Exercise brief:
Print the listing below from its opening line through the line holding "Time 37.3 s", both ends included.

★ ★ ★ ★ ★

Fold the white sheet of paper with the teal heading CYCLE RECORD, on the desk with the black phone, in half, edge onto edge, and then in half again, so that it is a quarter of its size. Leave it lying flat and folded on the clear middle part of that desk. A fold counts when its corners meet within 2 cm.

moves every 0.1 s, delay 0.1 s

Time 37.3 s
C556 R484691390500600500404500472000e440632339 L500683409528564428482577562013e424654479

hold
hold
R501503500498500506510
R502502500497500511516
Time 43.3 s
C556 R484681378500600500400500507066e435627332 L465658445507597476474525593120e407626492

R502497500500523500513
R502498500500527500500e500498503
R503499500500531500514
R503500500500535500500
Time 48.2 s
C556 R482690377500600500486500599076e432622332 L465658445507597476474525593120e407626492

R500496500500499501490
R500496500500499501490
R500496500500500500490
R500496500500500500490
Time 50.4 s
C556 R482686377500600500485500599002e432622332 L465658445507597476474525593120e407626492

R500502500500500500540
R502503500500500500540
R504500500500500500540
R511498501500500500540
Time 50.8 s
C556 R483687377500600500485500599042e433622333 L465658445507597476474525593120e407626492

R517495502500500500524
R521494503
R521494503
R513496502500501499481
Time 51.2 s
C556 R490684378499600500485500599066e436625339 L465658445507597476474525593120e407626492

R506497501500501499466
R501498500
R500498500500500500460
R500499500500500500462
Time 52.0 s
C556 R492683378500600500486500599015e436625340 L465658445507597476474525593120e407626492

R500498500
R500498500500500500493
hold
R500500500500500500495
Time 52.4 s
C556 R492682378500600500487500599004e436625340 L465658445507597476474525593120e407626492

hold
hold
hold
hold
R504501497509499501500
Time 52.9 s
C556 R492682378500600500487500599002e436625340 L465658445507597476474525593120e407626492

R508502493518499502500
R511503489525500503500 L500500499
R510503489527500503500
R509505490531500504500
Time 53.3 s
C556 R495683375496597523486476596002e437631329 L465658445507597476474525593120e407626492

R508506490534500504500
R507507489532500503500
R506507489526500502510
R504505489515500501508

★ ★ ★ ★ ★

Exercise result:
Fold the white sheet of paper with the teal heading CYCLE RECORD, on the desk with the black phone, in half, edge onto edge, and then in half again, so that it is a quarter of its size. Leave it lying flat and folded on the clear middle part of that desk. A fold counts when its corners meet within 2 cm.

moves every 0.1 s, delay 0.1 s

Time 37.3 s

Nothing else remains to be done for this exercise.